Art - thank you for those stats. I guess the emotions of the situation and 3 long years are getting to me. I really appreciate your comments in response to my sadness and and those from others too. Its helpful to be reminded that instadiffs have it stacked against them too. Where would I be without you ladies.
Euro - great news about the increased cup size and nausea.
Doll - you ok honey? Is the good news sinking in.
Joy - hope you are ok. xx
Pout - oh my goodness, what the hell happened to you two this weekend? Crikey - you couldn't write it. Hope the leg is less hurty and DH is on the mend - ouch!
Lemon - we are AF / " thought I was up the duff twins". Mine came over night with a vengance too and hurt like hell. I guess I need to remember that its only 5 weeks since I was on the operating table having nearly 2 hours worth of surgery. What was it that made you think you might have cracked it this month Lemon? - did you have some symptoms or was it more a feeling? Big hugs I know how horrid it is. I felt implantation - damn sure of it, but AF arrived as prompt as ever, the bitch.
So I am still feeling rotten although now AF is here at least the uncertainty is over. I am feeling quite "meh" and to be honest very "waaaaah" and quite shitty indeed. Dh feels the same. We feel like we are always putting on a smile for others and pretending. I'm sure others here can identify with that. We have some good frieds coming over in an hour for a meal - the chicken, butternut squash and rosemary casserole is simmering away as I type.

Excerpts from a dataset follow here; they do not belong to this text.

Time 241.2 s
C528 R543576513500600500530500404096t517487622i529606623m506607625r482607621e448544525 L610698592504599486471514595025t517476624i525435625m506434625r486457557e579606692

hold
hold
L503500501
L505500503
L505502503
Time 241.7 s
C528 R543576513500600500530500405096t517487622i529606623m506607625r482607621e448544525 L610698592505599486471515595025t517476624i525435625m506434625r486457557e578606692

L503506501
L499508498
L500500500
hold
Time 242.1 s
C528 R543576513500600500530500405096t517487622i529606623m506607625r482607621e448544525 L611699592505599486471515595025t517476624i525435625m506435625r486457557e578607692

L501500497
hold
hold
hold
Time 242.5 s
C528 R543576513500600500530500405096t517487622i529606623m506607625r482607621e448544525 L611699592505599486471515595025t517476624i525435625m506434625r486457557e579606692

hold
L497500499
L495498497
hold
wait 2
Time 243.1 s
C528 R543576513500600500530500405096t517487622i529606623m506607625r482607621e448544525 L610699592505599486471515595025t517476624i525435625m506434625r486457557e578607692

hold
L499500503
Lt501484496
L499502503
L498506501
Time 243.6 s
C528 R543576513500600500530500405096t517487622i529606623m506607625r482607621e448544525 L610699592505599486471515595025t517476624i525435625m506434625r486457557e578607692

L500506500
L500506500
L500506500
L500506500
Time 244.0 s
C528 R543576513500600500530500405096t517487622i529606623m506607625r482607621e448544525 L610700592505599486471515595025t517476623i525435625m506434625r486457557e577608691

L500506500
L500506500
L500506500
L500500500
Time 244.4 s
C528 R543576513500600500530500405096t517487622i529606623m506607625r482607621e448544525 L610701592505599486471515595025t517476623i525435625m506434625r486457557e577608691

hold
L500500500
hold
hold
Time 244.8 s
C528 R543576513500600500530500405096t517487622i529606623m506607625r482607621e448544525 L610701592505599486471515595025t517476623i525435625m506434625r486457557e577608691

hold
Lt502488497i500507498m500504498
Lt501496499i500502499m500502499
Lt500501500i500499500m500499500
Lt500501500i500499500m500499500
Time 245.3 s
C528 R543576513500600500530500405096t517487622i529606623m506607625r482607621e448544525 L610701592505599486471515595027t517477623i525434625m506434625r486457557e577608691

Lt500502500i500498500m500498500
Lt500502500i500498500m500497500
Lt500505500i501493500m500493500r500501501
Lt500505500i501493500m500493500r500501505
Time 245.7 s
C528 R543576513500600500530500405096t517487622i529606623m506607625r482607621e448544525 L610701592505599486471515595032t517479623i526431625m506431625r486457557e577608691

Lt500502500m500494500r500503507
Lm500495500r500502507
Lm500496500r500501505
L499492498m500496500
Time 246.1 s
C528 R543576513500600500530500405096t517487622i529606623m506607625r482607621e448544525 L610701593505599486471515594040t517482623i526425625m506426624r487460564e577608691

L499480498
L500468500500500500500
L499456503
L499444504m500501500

It is the couple where the guy announced at a night out that DH "knows his way around the masturbatorium"
. The wife is lovely and he is usually nice enough but gobby. Just can't be bothered though. I feel exposed, some people know too much. I can't be bothered to explain where we are up to. They can't possibly get it. Wish some people didn't know about the IVF and surgery etc, makes it harder to pretend we are not focusing on ttc which is what I want people to think. Sorry feeling very sorry for myself. I have been invited to more social events during the last and next few weeks than I have been invited to in 10 years. I am not ungrateful and realise not everyone has this, but I am in a mood to go to our favourite seaside place, each chips and choc lick and hide away. Not make small talk with 'concerned and pitiful' looking relatives and freinds.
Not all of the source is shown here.